If you are in the line of web tech, gaming, or just carry a bunch of small wires for different gadgets the Scout Backpack has every compartment you need. I was personally very satisfied with its ability to hold a couple delicate items like glasses (there is a specific compartment) and a well padded area for the expensive or inexpensive laptop.

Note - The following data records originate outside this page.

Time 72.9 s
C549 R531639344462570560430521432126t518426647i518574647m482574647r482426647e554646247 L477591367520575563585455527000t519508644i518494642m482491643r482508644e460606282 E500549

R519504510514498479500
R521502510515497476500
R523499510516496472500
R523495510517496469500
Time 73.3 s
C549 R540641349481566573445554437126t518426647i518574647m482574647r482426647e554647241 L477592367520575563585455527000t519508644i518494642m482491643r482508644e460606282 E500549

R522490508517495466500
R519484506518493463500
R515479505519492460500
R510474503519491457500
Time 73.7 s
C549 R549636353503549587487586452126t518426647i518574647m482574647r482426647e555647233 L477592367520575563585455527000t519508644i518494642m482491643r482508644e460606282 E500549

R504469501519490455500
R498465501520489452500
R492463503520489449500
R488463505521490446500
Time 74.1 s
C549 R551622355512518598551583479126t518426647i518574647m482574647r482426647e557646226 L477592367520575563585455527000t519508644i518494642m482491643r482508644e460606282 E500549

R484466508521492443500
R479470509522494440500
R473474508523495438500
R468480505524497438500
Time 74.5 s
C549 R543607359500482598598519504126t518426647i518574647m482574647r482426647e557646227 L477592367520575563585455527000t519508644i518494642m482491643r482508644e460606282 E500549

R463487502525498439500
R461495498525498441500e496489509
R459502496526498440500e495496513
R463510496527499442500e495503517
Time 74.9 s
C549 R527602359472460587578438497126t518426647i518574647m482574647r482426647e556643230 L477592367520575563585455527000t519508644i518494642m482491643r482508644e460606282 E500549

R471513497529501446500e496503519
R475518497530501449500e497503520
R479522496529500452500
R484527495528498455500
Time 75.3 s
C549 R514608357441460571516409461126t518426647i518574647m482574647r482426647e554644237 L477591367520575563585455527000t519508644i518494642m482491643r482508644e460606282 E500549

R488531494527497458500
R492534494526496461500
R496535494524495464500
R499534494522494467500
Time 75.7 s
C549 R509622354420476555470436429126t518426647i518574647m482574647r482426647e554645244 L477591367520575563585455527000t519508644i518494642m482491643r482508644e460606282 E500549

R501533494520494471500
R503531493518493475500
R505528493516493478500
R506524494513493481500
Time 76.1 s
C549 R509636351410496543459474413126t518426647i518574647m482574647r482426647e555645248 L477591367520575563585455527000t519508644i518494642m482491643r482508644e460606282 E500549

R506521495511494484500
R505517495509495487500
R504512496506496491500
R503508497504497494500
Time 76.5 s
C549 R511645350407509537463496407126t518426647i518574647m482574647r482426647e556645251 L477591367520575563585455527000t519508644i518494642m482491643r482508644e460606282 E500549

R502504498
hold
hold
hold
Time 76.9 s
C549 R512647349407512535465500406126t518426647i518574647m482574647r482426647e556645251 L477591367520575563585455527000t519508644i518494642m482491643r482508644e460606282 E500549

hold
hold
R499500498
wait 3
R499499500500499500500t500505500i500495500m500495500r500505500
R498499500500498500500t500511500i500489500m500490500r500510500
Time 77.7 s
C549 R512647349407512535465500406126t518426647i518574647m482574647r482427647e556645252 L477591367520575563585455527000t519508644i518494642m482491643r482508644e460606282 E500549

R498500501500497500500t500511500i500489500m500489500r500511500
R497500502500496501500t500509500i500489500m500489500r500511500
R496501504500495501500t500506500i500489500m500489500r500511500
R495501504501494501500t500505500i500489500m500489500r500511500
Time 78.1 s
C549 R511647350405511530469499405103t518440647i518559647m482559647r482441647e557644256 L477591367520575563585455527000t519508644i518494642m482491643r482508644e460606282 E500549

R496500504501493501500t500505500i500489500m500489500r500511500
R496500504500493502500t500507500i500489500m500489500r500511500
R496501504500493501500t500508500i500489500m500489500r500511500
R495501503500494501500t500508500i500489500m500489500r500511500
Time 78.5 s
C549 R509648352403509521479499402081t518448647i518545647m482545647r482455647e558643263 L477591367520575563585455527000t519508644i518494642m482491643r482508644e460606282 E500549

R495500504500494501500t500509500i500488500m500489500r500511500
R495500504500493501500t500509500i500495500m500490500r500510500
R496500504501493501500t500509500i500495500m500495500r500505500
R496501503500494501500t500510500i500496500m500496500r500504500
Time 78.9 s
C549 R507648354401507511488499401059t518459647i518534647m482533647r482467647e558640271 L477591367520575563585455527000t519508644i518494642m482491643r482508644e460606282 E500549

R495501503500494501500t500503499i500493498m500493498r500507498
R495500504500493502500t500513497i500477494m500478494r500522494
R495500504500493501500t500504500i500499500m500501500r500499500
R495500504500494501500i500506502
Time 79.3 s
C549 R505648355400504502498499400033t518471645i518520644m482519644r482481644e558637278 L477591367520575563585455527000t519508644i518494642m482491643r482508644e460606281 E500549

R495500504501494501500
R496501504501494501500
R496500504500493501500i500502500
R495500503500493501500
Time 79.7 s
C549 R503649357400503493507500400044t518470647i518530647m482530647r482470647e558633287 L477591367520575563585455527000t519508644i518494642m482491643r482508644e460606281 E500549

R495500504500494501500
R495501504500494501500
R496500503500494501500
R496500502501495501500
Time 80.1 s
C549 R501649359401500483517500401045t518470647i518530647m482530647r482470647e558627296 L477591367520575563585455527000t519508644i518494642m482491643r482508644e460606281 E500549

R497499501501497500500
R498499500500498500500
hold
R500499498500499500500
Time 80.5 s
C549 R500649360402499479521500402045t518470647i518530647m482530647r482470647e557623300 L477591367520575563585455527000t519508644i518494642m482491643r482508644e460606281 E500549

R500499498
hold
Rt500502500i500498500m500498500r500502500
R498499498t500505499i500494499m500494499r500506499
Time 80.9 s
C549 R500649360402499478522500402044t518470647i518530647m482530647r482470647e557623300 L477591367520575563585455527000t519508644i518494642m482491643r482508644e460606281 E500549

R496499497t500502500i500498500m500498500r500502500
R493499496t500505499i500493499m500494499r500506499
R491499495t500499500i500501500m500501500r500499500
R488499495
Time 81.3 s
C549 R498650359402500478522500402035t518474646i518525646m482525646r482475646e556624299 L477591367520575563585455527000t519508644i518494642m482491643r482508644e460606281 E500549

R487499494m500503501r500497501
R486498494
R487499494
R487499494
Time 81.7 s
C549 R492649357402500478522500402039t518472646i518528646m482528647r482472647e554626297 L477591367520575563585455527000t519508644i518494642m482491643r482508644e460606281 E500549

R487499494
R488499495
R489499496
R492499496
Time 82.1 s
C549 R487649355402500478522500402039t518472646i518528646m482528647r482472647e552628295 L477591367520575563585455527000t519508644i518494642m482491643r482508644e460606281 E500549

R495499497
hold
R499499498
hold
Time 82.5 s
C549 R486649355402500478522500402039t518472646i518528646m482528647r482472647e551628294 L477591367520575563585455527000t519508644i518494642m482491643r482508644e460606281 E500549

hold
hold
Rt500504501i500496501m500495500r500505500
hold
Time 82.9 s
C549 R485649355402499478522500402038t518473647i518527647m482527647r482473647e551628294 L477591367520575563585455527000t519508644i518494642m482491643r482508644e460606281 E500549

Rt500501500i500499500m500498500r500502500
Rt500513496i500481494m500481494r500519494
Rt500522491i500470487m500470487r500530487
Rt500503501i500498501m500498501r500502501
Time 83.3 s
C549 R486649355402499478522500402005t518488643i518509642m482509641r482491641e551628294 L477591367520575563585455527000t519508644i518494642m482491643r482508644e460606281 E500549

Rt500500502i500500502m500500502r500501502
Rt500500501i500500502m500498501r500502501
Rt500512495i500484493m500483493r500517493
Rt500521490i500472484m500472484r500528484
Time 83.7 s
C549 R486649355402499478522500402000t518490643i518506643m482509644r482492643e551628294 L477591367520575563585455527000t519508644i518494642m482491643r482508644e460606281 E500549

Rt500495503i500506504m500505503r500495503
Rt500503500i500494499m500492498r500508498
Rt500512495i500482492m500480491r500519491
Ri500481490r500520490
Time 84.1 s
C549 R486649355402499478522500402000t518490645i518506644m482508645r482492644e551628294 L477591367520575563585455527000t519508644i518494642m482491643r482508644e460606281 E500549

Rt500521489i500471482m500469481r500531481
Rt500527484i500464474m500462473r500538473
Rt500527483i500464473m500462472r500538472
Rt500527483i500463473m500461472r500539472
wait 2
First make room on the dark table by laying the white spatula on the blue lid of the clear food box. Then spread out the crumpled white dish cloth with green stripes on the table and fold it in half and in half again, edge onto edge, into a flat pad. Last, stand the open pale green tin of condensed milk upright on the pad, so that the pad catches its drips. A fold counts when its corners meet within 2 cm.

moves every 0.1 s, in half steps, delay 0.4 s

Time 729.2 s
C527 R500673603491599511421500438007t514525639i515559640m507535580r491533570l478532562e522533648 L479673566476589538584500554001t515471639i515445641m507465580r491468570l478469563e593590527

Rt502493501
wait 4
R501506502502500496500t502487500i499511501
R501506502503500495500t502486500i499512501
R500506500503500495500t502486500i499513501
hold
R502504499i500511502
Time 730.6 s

I know there are quite a few gamers that read the blog. For that audience, I was able to fit a traditional Xbox 360, my Astro A40 Audio system, two hard drives, two controllers, Gunnar Optiks, an HDMI cable, and a few other various wires. Despite its appearance the bag easily has enough space for just about anything you can imagine carrying as a gamer. Students and those in the web tech space will be equally satisfied.
Pros and Cons
- Comfortable to carry around with larger loads
- Lots of smaller compartments for gadgeteers and tech savvy
- Good price point at 79.95
- Well constructed
- Protects fragile items
- The fastening strap buckle is cumbersome
- Decorative zipper & pocket on the front served little purpose
- More color options
End of the Day
At the end of the day the MLG and traditional Scout Backpack are exceptional bags for the price of $79.95 USD. The bag’s design, durability, and capacity are great factors that contribute to its awesomeness. It fits the lifestyle of those in the tech and/or gaming-related fields with lots of compartments for gadgets and the associated wires that come with them.
High School and College students will also thoroughly enjoy this backpack. There is plenty of space for books and the construction makes for a more comfortable carrying experience than traditional backpacks. The price point may steer a few students away, but shelling an extra $40 for a backpack of this caliber is well worth it. The MLG Scout Backpack is available at the Astro Gaming online store.